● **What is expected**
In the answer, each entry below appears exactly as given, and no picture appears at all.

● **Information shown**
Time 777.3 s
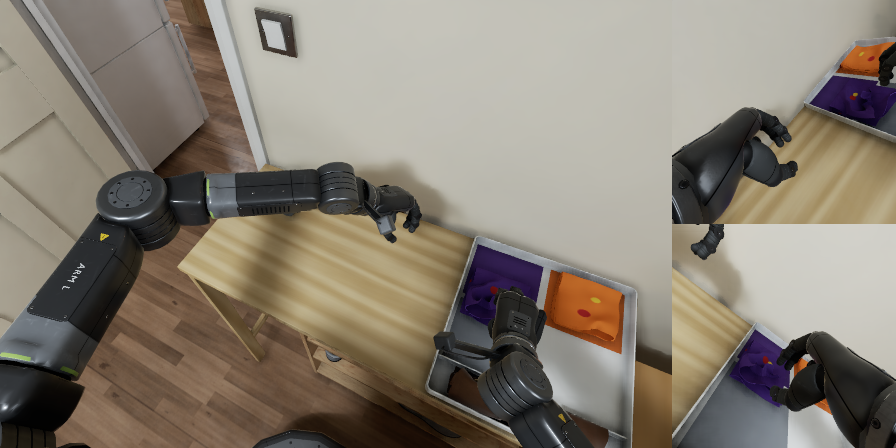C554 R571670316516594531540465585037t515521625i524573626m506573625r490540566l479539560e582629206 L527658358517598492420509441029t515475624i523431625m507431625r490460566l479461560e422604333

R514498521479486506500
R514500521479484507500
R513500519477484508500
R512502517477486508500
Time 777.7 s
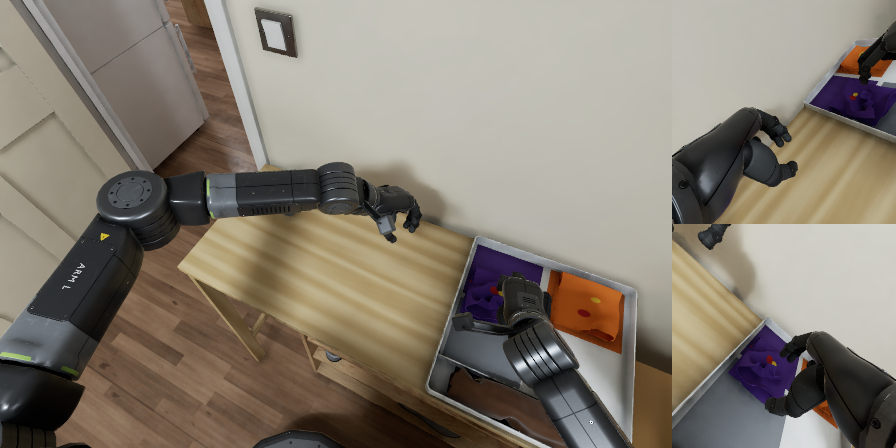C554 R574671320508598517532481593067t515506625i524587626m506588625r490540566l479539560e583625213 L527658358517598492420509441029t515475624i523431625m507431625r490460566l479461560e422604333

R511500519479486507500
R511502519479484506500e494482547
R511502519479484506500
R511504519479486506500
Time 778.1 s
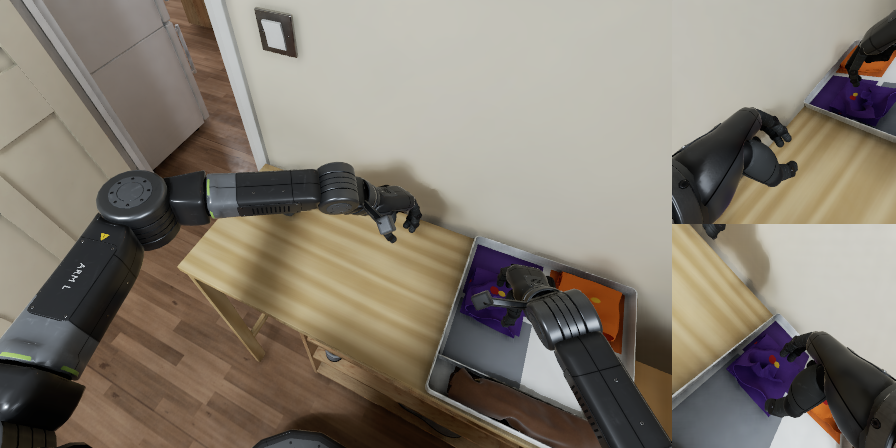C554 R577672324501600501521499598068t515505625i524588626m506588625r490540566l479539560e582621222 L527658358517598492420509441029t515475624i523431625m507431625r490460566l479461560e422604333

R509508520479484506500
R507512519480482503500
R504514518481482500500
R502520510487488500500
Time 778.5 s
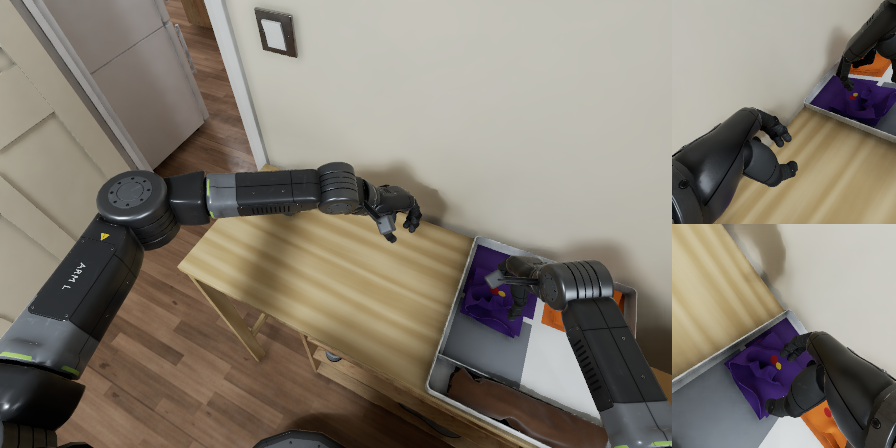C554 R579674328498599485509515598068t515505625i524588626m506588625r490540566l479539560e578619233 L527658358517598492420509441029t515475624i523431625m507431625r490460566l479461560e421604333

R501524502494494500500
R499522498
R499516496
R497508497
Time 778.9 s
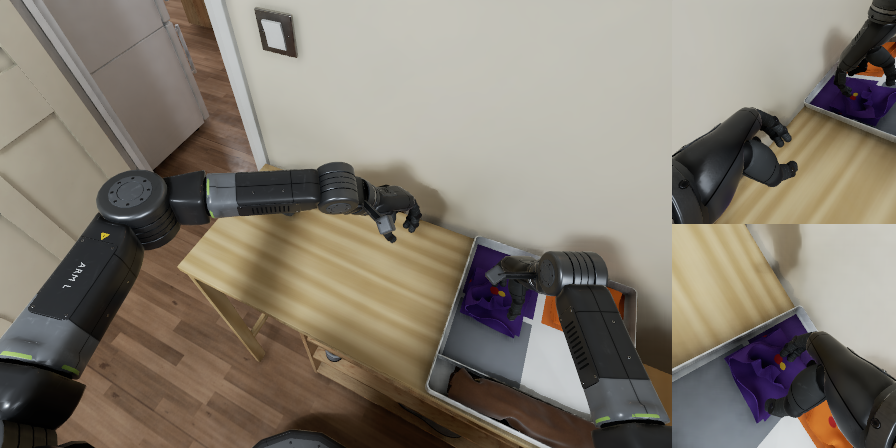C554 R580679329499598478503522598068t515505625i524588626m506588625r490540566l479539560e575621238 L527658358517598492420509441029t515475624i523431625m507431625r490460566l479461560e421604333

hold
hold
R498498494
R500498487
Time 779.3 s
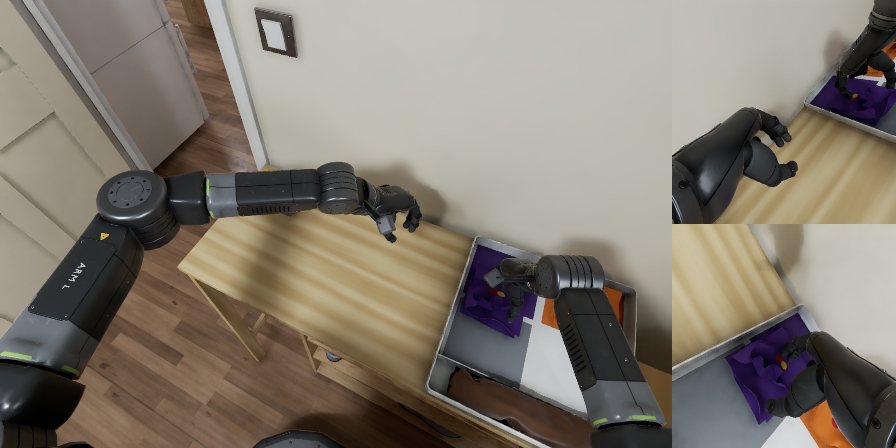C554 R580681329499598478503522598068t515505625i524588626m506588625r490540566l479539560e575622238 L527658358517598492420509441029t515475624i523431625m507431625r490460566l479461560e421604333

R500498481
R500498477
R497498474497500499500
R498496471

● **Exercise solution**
Time 777.3 s
C554 R571670316516594531540465585037t515521625i524573626m506573625r490540566l479539560e582629206 L527658358517598492420509441029t515475624i523431625m507431625r490460566l479461560e422604333

R514498521479486506500
R514500521479484507500
R513500519477484508500
R512502517477486508500
Time 777.7 s
C554 R574671320508598517532481593067t515506625i524587626m506588625r490540566l479539560e583625213 L527658358517598492420509441029t515475624i523431625m507431625r490460566l479461560e422604333

R511500519479486507500
R511502519479484506500e494482547
R511502519479484506500
R511504519479486506500
Time 778.1 s
C554 R577672324501600501521499598068t515505625i524588626m506588625r490540566l479539560e582621222 L527658358517598492420509441029t515475624i523431625m507431625r490460566l479461560e422604333

R509508520479484506500
R507512519480482503500
R504514518481482500500
R502520510487488500500
Time 778.5 s
C554 R579674328498599485509515598068t515505625i524588626m506588625r490540566l479539560e578619233 L527658358517598492420509441029t515475624i523431625m507431625r490460566l479461560e421604333

R501524502494494500500
R499522498
R499516496
R497508497
Time 778.9 s
C554 R580679329499598478503522598068t515505625i524588626m506588625r490540566l479539560e575621238 L527658358517598492420509441029t515475624i523431625m507431625r490460566l479461560e421604333

hold
hold
R498498494
R500498487
Time 779.3 s
C554 R580681329499598478503522598068t515505625i524588626m506588625r490540566l479539560e575622238 L527658358517598492420509441029t515475624i523431625m507431625r490460566l479461560e421604333

R500498481
R500498477
R497498474497500499500
R498496471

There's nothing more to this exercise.